Rare earth elements play an essential part in fuel cells. Rare earth elements form the cathode, anode, and solid electrolyte materials that store hydrogen chemically reacting with oxygen at battery-like levels. A catalyst at the anode ionizes fuel into positively charged ions and negatively charged electrons for further chemical reactions at battery levels. Ions are delivered to the cathode, where they react with it to produce electricity and water, with electrons released that can then be used to power devices like computers, lights, or motors. Rare earth metals contain single f-electrons protected by a layer of valence electrons that ensures their magnetic spins remain synchronized even under extreme conditions like heat. This makes rare earth metals ideal for permanent magnets, which create magnetic fields using only their atomic structure without needing an electric current to do so.

Lanthanide elements can also be found in alloys used to construct wind turbines and electric car motors. Neodymium is required to create strong magnets, while dysprosium and terbium prevent them from demagnetizing over time. As countries transition towards renewable energy sources, demand for rare earth minerals could surge by 400-600% within decades.

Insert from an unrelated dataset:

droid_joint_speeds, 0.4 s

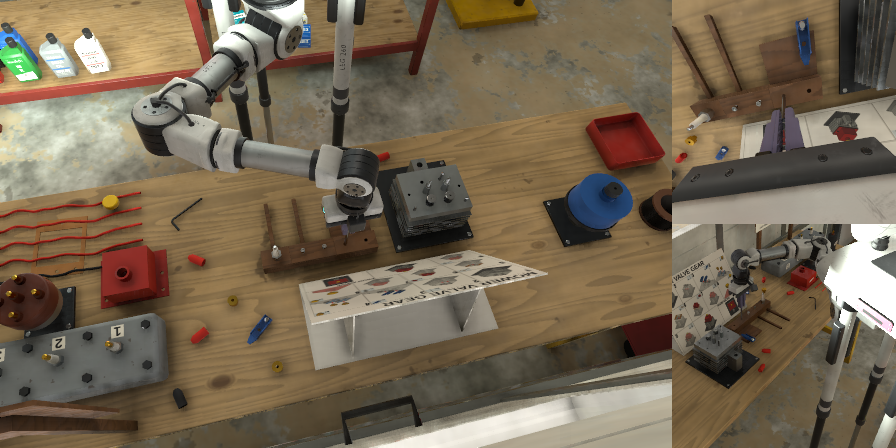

Though these metals may seem scarce, they’re actually relatively abundant. Thulium and lutetium – two of the least frequent of them all – have average crustal abundances about 200 times greater than gold’s. Unfortunately, however, rare earth don’t often occur in concentrations high enough for economic extraction; urban mines of electronic goods offer potential sources; solvent extraction is another possibility, while more sustainable methods like using cyanobacteria to decompose compounds containing rare earths can still be developed further; another promising approach would involve using cyanobacteria to break down compounds containing rare earths found in mining wastewater or recycled electronic waste materials.

Medical Devices

Rare earth metals known as lanthanides (atomic numbers 57 to 71) feature unique fluorescent, conductive, or magnetic properties that make them particularly effective when mixed in small amounts with other metals, such as iron. Lanthanides have applications in national security technologies, consumer products, and industrial processes.

REEs are essential components for producing electronic devices like cell phones, televisions, and computers, as they provide magnetic and luminescent properties that make these products possible. Furthermore, REEs play an essential role in green technology, such as wind turbines, hybrid and electric vehicles, and oil refinery equipment.

Neodymium is an integral component of magnets used in modern media and communications gadgets such as iPods and hard drives, as well as in displays and television screens, which contain rare earth elements in phosphors used for displays or TV screens. Without these compounds containing rare earths reacting with light to create vibrant displays, our modern displays would not be so vivid and colorful!

Dysprosium and neodymium combine in an alloy to produce heat-resistant and powerful magnets for use in motors and generators, nuclear control rod production, and amplifying light traveling down fiber-optic cables.

Samarium and yttrium have numerous medical applications, from MRI scans to the production of ceramics (like zirconia for hip replacements and other surgeries). They are also used in an innovative neurostimulator to help alleviate pain or other symptoms.